Celebrate the launch of two insightful publications, 'Dark Botany: The Herbarium Tales' and 'The Hydrocene: Eco-Aesthetics in the Age of Water'.

Industry Events

Event Details

Category

Industry Events

Event Starts

Jun 7, 2024 17:30

Event Ends

Jun 7, 2024 19:00

Venue

UNSW Galleries

Location

Cnr Oxford St & Greens Rd Paddington NSW 2021

Join us for an evening celebrating the launch of two insightful publications, ‘Dark Botany: The Herbarium Tales’ and ‘The Hydrocene: Eco-Aesthetics in the Age of Water‘.

Hear from Rowan Boyson from Kings College London, Justin Clemens from University of Melbourne and Bronwyn Bailey-Charteris from UNSW as they share their perspectives on these new works. Following that, attendees are invited to stay for refreshments.
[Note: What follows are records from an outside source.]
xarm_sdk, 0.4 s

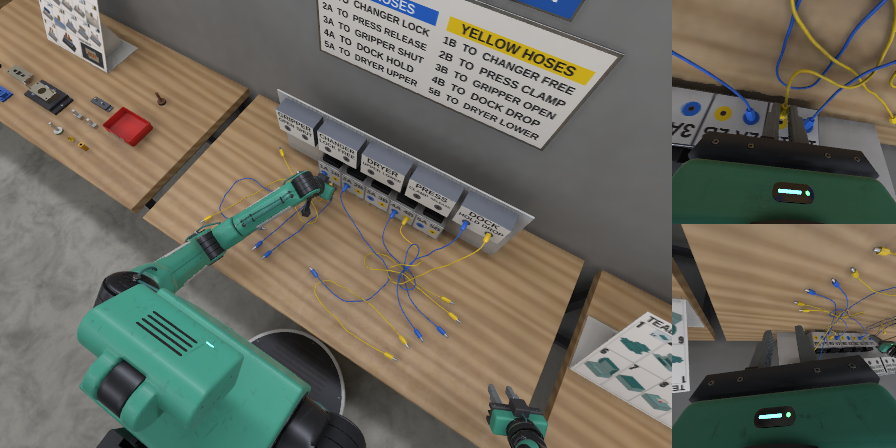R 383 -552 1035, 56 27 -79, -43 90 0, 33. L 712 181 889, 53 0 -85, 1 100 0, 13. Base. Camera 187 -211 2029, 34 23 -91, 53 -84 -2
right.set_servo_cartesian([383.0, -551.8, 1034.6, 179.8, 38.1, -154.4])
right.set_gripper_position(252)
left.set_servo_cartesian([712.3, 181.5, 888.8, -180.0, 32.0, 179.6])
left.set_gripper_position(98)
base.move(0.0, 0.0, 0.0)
Dark Botany: The Herbarium Tales is an edited volume that focuses on the estrangement of the Herbarium as the traditional repository of Enlightenment knowledge and Imperial desire. Each chapter in this volume is entangled with the darkly botanical, not only telling truths about the Herbarium’s dark histories and darker contemporary currents, but also training a microscope’s lens on the texture, movement, memory, compound structure, chemical emissions and rapid evolution of plants and languages.

The Hydrocene: Eco-Aesthetics in the Age of Water is a monograph by Dr Bronwyn Bailey-Charteris, published by Routledge UK in the Environmental Humanities Series (2024). Bronwyn’s new book figures the Hydrocene as a disruptive, conceptual epoch and curatorial theory, emphasising water’s pivotal role in the climate crisis and contemporary art. It traces wet ontological shifts in eco-aesthetics that are redefining our approach to water, and outlines a series of hydro-artistic methods relevant to creative engagements with watery bodies. Transcending anthropocentric, neo-colonial and environmentally destructive ways of thinking about water, the book argues for a return to the planetary notion of thinking with water.

Supported by an ARC Linkage 2020-24.